Durante todo o mês de setembro, os Espaços de Tecnologias e Artes das unidades do Sesc, na capital e no interior, oferecem cursos e programações voltadas para o engajamento das mulheres com as mais diversas tecnologias, na primeira ação em rede dos ETAs.

Texto: eonline

Adaptação: Blog do JC

Refletindo as preocupações do Sesc com a equidade de gênero, a Ação em Rede As Mulheres e as Tecnologias, reúne ampla programação feita prioritariamente, para mulheres – cis, trans, meninas, senhoras, mães, negras, brancas, indígenas, migrantes, refugiadas.

A iniciativa pretende funcionar como convite para que, cada vez mais mulheres, ocupem os Espaços de Tecnologias e Artes do Sesc São Paulo e suas respectivas programações, a fim de experimentar, errar, refletir, aprender, ensinar, compartilhar e, no limite, inventar. ‘Porque lugar de mulher é onde ela quiser.

Para a realização de suas atividades, o ETA dispõe de equipes de educadores especializados, que propõem cursos, oficinas, vivências e instalações. Com isso, procuram valorizar a convivência, a diversidade, o protagonismo, a autonomia e a reflexão criativa e crítica.

A fim de potencializar ainda mais suas ações, o ETA convida artistas, educadores e pesquisadores para desenvolver propostas e cursos específicos.

Mais informação sobre a programação e inscrições, no link Sesc Curso

 

Mulheres na História da Tecnologia

Historicamente, as mulheres participam ativamente da evolução das tecnologias digitais. A primeira pessoa a entender – e publicar – que um computador poderia ser mais do que uma poderosa calculadora foi Ada Lovelace.
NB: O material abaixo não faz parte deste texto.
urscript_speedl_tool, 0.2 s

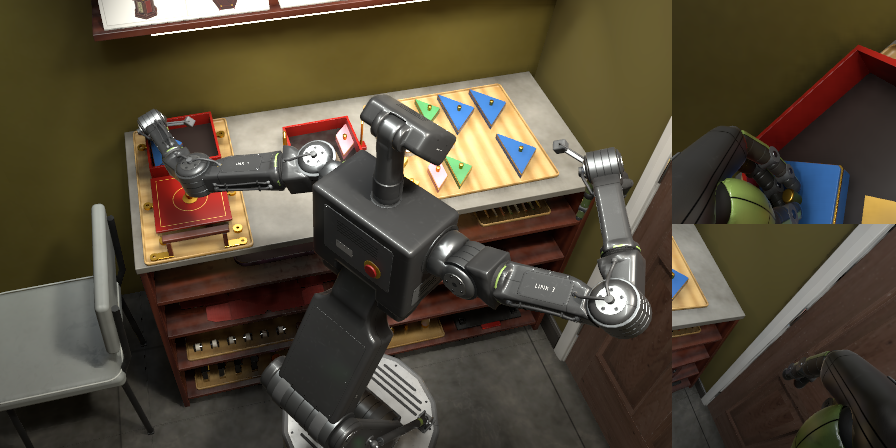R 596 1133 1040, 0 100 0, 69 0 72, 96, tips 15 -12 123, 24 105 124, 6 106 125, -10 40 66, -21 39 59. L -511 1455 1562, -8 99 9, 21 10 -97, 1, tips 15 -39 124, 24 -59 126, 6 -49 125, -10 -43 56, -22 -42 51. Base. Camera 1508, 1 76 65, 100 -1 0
Em meados do século 19, o cientista inglês Charles Babbage desenvolveu o que ele chamaria de “máquina analítica”. Ada, sua parceira de trabalho, adicionou notas em livro, que Babbage descreve essa máquina, explicando que, além de fazer contas, ela poderia processar números, palavras, notas musicais, cores etc.

Nesses escritos, Ada registra uma sequência de operações que viria a ser considerada o primeiro algoritmo da história.

A exemplo da britânica Ada Lovelace, outras mulheres pioneiras desempenharam papel-chave no desenvolvimento tecnológico, como nos casos das norte-americanas Frances Spence, Jean Bartik, Ruth Teitelbaum, Kathleen Antonelli, Betty Holberton e Marlyn Meltzer – programadoras originais do ENIAC, primeiro computador digital eletrônico de grande escala – e de Grace Hopper, criadora de uma linguagem específica de programação.

Essas mulheres sempre estiveram por aí, criando, desenvolvendo e programando, ainda que, no mais das vezes, suas contribuições tenham sido ofuscadas ou simplesmente apagadas da história.